Reputation: 149
I have a table with a column field
that has values like Samsung Phone.
My question is how can I get this row if I search for a string "Samsung" or "phone". I do not want any result if I give just "Sam" or "ph" as a search term.
I had tried with ILIKE operator but if I use:
select *
from mytable
where title ILIKE 'Samsung';
It does not give any results as it considers title should be exactly equal. Also if I use title ILIKE '%Samsung%'
then it will work for any partial strings.
In short, I want if the input search term exists as a whole word in my column then only give the search result.

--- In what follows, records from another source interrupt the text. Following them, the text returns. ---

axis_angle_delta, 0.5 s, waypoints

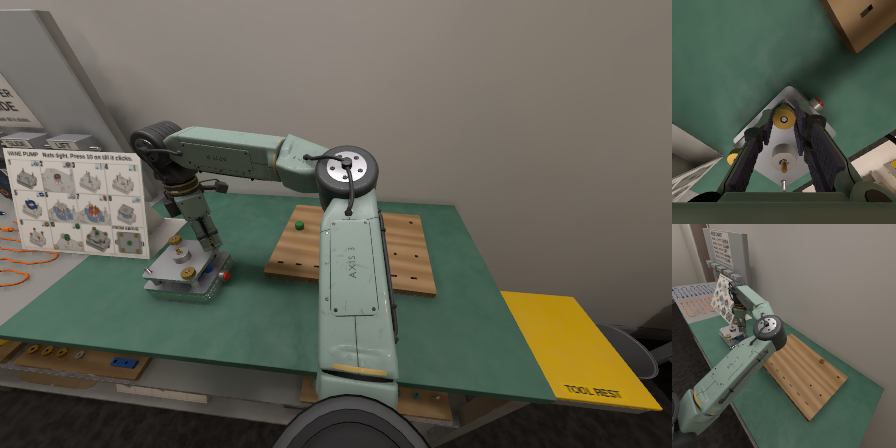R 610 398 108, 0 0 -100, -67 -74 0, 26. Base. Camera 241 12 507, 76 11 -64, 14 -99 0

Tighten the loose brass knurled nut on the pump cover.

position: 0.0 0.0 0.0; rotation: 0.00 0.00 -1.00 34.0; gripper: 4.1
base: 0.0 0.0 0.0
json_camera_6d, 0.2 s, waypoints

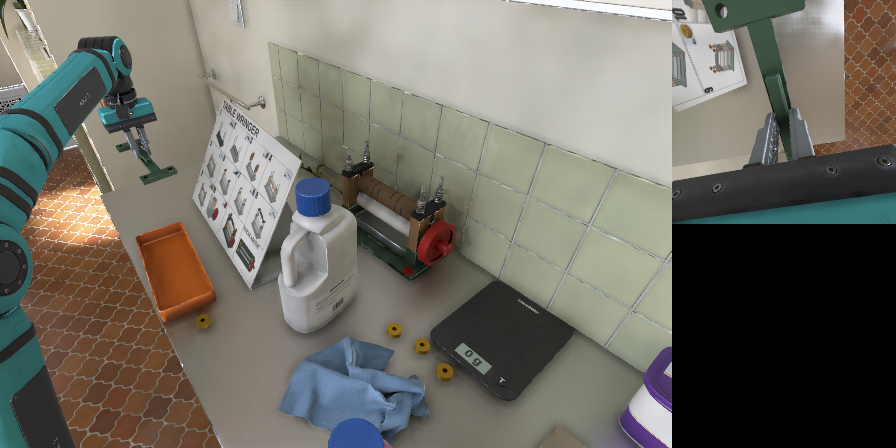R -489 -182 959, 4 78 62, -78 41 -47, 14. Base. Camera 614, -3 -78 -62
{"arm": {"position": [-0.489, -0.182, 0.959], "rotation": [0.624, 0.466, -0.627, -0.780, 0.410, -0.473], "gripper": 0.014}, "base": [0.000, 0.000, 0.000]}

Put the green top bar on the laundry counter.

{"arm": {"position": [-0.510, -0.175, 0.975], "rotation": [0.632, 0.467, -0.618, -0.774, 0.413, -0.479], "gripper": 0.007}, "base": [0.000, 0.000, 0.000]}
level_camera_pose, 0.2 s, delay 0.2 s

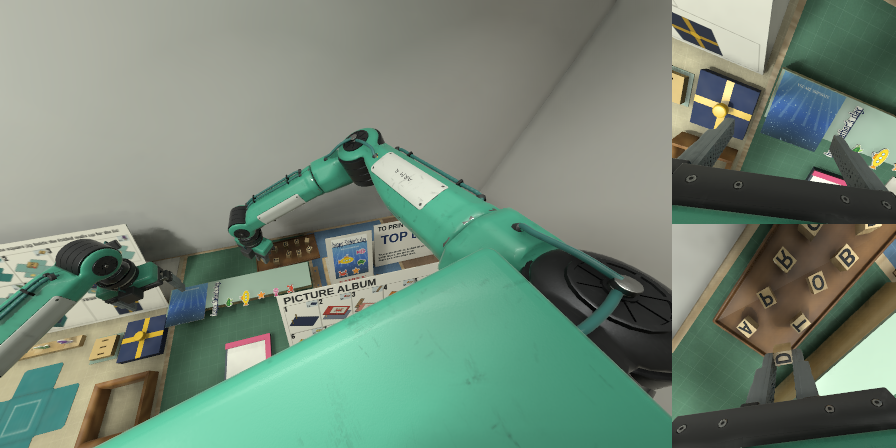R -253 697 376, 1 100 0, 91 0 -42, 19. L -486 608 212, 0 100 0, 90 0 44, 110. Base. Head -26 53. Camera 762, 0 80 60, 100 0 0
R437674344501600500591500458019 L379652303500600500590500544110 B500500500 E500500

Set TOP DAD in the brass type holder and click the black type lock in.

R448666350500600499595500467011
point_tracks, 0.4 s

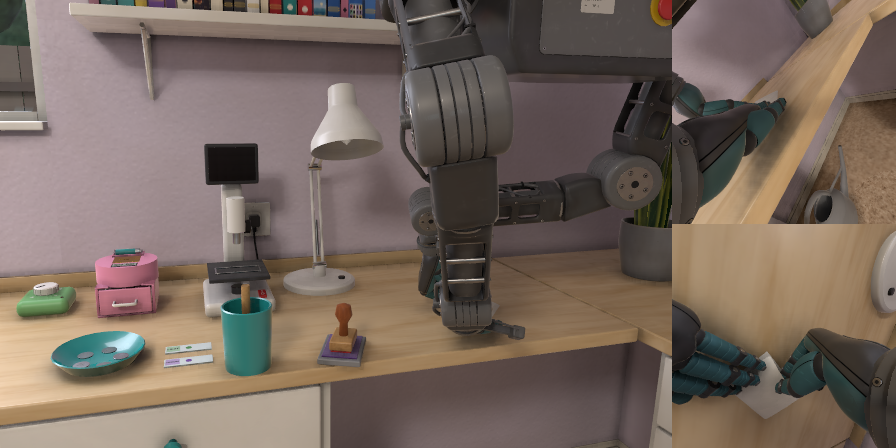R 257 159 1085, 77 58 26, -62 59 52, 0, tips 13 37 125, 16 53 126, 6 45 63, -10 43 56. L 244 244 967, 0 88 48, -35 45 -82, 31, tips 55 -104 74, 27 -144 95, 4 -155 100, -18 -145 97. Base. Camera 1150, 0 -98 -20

Also, if I have multiple search term values, then any word match should be the result
Upvotes: 10
Views: 11779
Reputation: 626689
The following solutions are tested in PostgreSQL 9.6.
You may use the \y
word boundary and a grouping construct with alternation operator separating all possible alternatives:
where title ~* '\y(?:Samsung|phone)\y'
Or, case insensitively:
where title ~* '\y(?:Samsung|phone)\y'
See the PostgreSQL demo.
Note that \y
is not the right approach when the first or last char are not word chars. E.g. you want to search for #samsung
or phone#
. Then, consider using unambiguous word boundaries:
where title ~* '(?<!\w)(?:#samsung|phone#)(?!\w)'
Here, the (?<!\w)
negative lookbehind fails the match if there is a non-alnum and no _
char immediately to the left of the current position, and the (?!\w)
is a negative lookahead fails the match if there is a non-alnum and no _
char immediately to the right of the current position. Equivalent for testing if there is a match in where
clause is:
where title ~* '(\W|^)(?:#samsung|phone#)(\W|$)'
See another PostgreSQL demo online:
CREATE TABLE mmytable
(title character varying)
;
INSERT INTO mmytable
(title)
VALUES
('#Samsung Co.'),
('They have a phone#'),
('Uncle Sam phoned him')
;
select * from mmytable where title ~* '(?<!\w)(?:#samsung|phone#)(?!\w)';
Also, consider whitespace boundaries when you need to match only in between whitespace characters or start/end of string:
where title ~* '(?<!\S)(?:#samsung|phone#)(?!\S)'
where title ~* '(\s|^)(?:#samsung|phone#)(\s|$)'
Or, in case you do not know if there can be a special char at the start or end of the string:
where title ~* '(?!\Y\w)(?:#samsung|phone#)(?<!\w\Y)'
where (?!\Y\w)
and (?<!\w\Y)
are adaptive dynamic word boundaries.
Upvotes: 2
Reputation: 170
Also you can use this:
title ~* '(^|[^\w])samsung([^\w]|$)'
The advantage of the above one is, it can be easily extended to include characters from different encoding like this: (Turkish characters)
title ~* '(^|[^\wğüşıöçĞÜŞİÖÇ])samsung([^\wğüşıöçĞÜŞİÖÇ]|$)
Here is a sample case where you may need the above extension.
For example; in a Latin5 encoded database you have a value of 'İsamsung'. İ is the capital of i in Turkish.
In this case the title ~* '(\msamsung\M)'
does not work.
This criteria returns the İsamsung value. Because in Latin5 encoding, postgre thinks İ is out of alpanumeric range and the value is something similiar to :samsung.
Upvotes: 3
Reputation:
You can use a regular expression for this:
where title ~* '(\mphone\M)|(\msamsung\M)'
The above only returns values where phone
or samsung
are complete words. The regex modifiers\m
and \M
make the pattern only match for whole words.
The regex operator ~*
makes this case-insensitive. The above expression would return Samsung Phone
or Google Phone
but not Sam's House
.
If you want to add more words, just add them using the "or" operator |
where title ~* '(\mphone\M)|(\msamsung\M)|(\mbhat\M)'
Note that this kind of search is not going t1o be super-fast. Regular expressions are expensive they cannot make use of any index.
Upvotes: 16